# In a circle of radius 21 cm, an arc subtends an angle of $60^o$ at the centre. Find (i) the length of the arc.(ii) area of the sector formed by the arc.(iii) area of the segment formed by the corresponding chord.

Given:

Radius of the circle $r=21 \mathrm{~cm}$.

Angle subtended by the arc $=60^{\circ}$

To do:

We have to find

(i) the length of the arc.

(ii) area of the sector formed by the arc.

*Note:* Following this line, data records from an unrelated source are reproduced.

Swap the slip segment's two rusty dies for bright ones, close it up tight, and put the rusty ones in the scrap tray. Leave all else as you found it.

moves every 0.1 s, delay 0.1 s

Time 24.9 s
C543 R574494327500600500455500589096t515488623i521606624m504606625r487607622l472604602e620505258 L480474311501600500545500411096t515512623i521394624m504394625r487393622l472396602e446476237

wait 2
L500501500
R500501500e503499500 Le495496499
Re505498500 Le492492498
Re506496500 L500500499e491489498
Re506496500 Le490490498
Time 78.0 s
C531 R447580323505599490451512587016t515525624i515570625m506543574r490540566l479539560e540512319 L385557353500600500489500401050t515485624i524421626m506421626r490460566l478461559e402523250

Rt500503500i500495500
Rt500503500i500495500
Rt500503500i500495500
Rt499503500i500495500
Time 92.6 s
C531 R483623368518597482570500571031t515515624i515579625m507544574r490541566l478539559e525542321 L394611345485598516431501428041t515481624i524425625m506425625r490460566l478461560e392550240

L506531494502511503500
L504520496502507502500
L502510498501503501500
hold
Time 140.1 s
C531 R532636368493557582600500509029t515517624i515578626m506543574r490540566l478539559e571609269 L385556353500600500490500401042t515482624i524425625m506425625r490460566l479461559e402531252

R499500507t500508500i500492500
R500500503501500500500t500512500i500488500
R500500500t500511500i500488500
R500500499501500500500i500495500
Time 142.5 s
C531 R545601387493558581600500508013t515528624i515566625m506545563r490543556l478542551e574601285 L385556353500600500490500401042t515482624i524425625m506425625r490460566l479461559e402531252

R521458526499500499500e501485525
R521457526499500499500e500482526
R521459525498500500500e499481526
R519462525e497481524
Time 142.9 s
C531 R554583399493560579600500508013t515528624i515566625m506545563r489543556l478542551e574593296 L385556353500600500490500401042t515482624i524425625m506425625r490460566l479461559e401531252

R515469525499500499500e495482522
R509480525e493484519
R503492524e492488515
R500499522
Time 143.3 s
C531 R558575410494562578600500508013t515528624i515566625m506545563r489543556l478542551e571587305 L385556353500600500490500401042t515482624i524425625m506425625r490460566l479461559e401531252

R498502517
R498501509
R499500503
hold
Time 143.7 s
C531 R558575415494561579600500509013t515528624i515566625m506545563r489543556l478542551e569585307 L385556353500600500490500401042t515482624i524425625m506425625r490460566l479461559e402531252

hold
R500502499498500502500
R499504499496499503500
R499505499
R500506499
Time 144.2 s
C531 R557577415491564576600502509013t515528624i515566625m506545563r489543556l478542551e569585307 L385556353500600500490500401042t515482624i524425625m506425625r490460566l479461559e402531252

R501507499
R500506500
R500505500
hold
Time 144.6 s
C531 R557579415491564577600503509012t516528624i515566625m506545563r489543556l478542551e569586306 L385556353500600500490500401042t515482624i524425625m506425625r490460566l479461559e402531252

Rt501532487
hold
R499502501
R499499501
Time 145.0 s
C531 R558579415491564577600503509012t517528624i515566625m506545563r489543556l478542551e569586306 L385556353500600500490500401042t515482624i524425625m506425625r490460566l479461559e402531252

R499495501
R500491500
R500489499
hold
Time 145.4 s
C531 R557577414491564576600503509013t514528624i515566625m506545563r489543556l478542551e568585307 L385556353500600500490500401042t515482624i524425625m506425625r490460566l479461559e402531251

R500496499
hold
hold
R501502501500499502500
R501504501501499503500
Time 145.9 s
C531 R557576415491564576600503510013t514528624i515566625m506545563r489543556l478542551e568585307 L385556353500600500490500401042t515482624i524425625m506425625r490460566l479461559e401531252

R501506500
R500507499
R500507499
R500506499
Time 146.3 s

(iii) area of the segment formed by the corresponding chord.

Solution:

(i) Let the length of the arc be $l$.

We know that,

Length of arc $=2 \pi r(\frac{\theta}{360^{\circ}})$

Therefore,

Length of the arc $l=2 \times \frac{22}{7} \times 21 \times \frac{60^{\circ}}{360^{\circ}} \mathrm{cm}$

$=132 \times \frac{1}{6} \mathrm{cm}$

$=22 \mathrm{cm}$

The length of the arc is $22 \mathrm{~cm}$.

(ii) We know that,

Area of the sector $=\pi r^{2} \times \frac{\theta}{360^{\circ}}$

Therefore,

Area of the sector formed by the arc$=\frac{22}{7}(21)^{2} \times \frac{60^{\circ}}{360^{\circ}}$

$=\frac{22}{7} \times 21 \times 21 \times \frac{1}{6}$

$=231 \mathrm{~cm}^{2}$

The area of the sector is $231 \mathrm{~cm}^{2}$.

(iii) Area of the segment formed by the corresponding chord $=$ Area of the sector $-$ Area of the triangle formed between the chord and the radius of the circle

$=231-(\frac{1}{2} r^{2} \sin \theta)$

$=231-\frac{1}{2} \times(21)^{2} \times \sin 60^{\circ}$

$=231-\frac{1}{2} \times 441 \times \frac{\sqrt{3}}{2}$

$=231-\frac{441 \sqrt{3}}{4}$

$=231-190.95$

$=40.05 \mathrm{~cm}^{2}$

The area of the segment formed by the corresponding chord is $40.05 \mathrm{~cm}^{2}$.